My view is that property taxes fund the very things that make a particular neighborhood desirable, like good schools, roads, parks, and other local services. Your property's value is what it is because of these things, and you shouldn't be able to reap these benefits without paying taxes proportional to the value you've captured.




> My view is that property taxes fund the very things that make a particular neighborhood desirable, like good schools, roads, parks, and other local services.

In California, that's less true than it might otherwise be, given the prop 13 limits on both assessments and tax rates. Lots of those things are funded by sales tax revenue, income tax revenue (primarily state income tax funding local programs), development fees, and other revenue sources other than property tax.


They typically mostly fund schools, which long-time home owners generally aren't even using. One of the whole reasons to buy property is to have some long-term residential stability, which doesn't happen if property taxes can increase rapidly. If I'm holding onto my home, I've only captured value in a theoretical sense. I don't have any cash to pay for the increased property taxes until I sell.


> My view is that property taxes fund the very things that make a particular neighborhood desirable, like good schools, roads, parks, and other local services.

I think you're arguing that richer neighborhoods should have nicer schools, roads and parks. Granted, SF is an exception here, but that's precisely how things work elsewhere in California.

And if richer neighborhoods don't get that, California made annexations pretty easy, which is why you see those tiny municipalities in the vicinity of Los Angeles, San Diego, Anaheim, etc.

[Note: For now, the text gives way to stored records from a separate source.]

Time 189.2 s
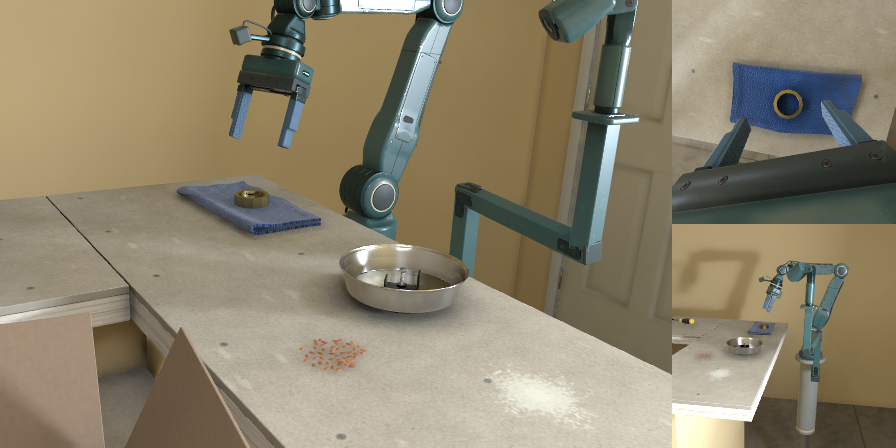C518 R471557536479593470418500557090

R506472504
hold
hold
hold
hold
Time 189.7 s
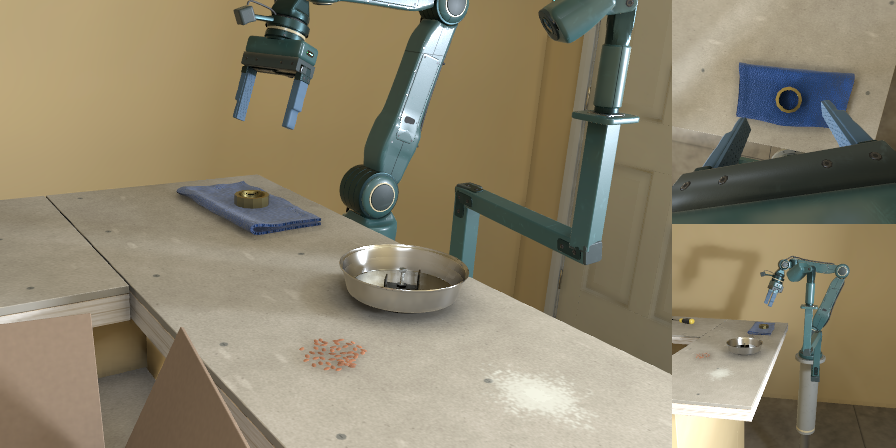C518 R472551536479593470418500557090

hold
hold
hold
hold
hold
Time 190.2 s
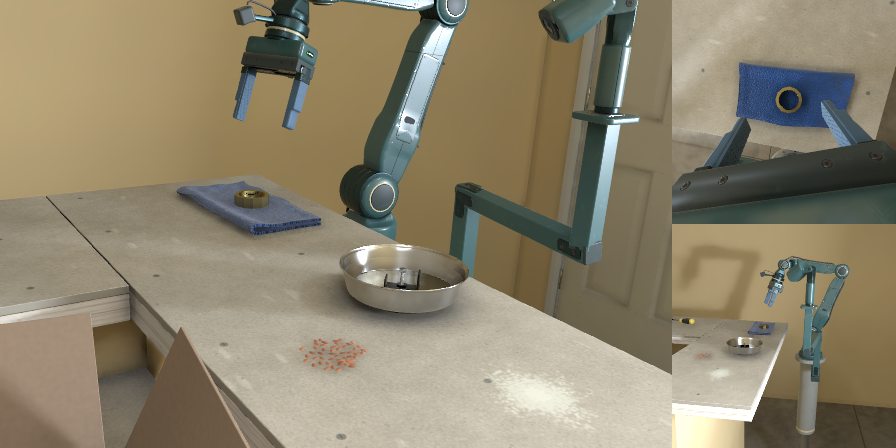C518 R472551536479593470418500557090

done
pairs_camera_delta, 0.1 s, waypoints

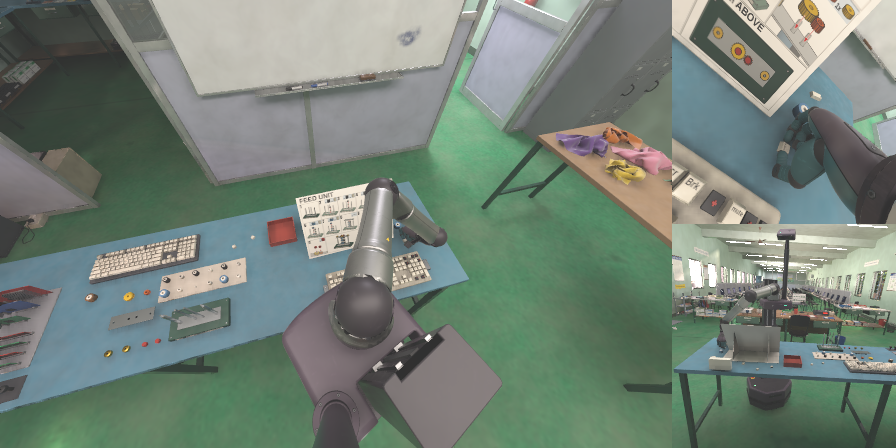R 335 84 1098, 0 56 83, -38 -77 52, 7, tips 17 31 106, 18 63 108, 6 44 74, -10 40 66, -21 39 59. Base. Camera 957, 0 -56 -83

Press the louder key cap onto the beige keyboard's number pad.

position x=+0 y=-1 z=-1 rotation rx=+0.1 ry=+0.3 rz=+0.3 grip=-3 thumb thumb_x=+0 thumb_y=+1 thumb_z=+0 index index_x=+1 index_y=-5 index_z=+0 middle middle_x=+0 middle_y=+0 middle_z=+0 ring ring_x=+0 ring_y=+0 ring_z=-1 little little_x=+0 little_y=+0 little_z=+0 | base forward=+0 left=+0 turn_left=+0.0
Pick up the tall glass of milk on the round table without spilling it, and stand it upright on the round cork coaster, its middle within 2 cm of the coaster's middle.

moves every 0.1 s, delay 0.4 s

I'm arguing that richer neighborhoods DO have nicer schools, roads, and parks. Prop 13 says you may live in such valuable neighborhood while not paying taxes in proportion to that value, merely because you happened to buy a long time ago.


I an questioning how big of a problem that is empirically.

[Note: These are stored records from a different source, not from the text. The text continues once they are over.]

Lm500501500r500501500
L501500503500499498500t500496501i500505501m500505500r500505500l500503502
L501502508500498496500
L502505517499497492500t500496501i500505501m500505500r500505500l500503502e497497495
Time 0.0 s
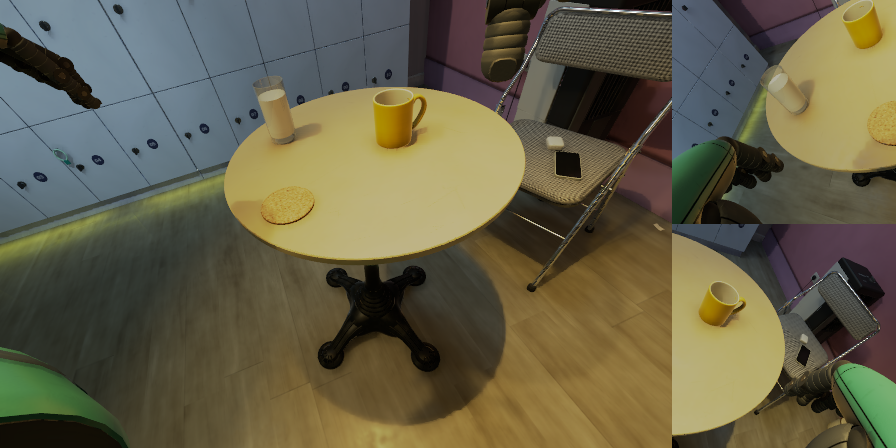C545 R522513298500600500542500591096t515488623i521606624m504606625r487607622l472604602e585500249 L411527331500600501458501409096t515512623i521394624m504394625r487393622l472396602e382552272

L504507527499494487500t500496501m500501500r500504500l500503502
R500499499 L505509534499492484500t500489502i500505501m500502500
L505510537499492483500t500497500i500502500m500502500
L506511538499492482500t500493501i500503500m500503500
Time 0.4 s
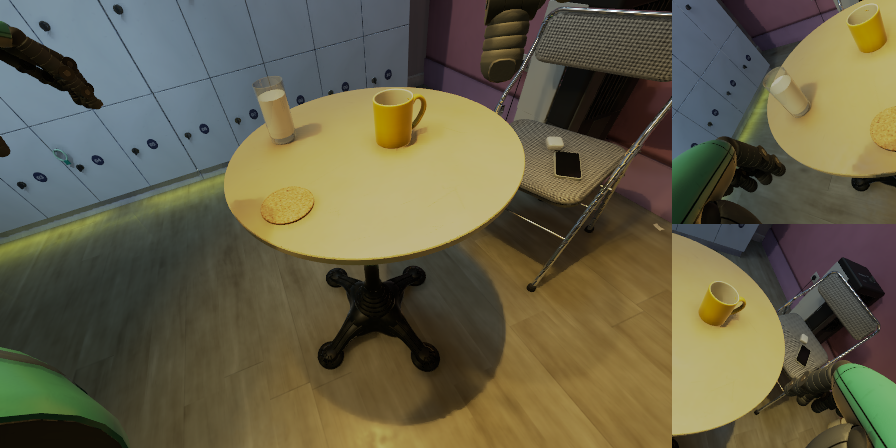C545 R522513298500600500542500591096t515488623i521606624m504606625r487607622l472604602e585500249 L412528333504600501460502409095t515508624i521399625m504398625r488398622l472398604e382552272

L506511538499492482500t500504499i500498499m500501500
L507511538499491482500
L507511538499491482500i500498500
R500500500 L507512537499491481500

One can't really arbitrage that effectively.

Municipalities can't run consistent deficits, so the new schools, roads and parks will be built after a wave of newcomers buys properties, locking in higher prices and higher tax base.

In case there are no such newcomers (i.e. everybody is maximizing their Prop 13 benefit by not selling), the municipality just sticks to the last year's budget with a 2% increase permitted by Prop 13. But in that case new schools, parks and roads that make the neighborhood better don't appear either.


> I'm arguing that richer neighborhoods DO have nicer schools, roads, and parks.

That's a really good reason to stop funding those things through property taxes.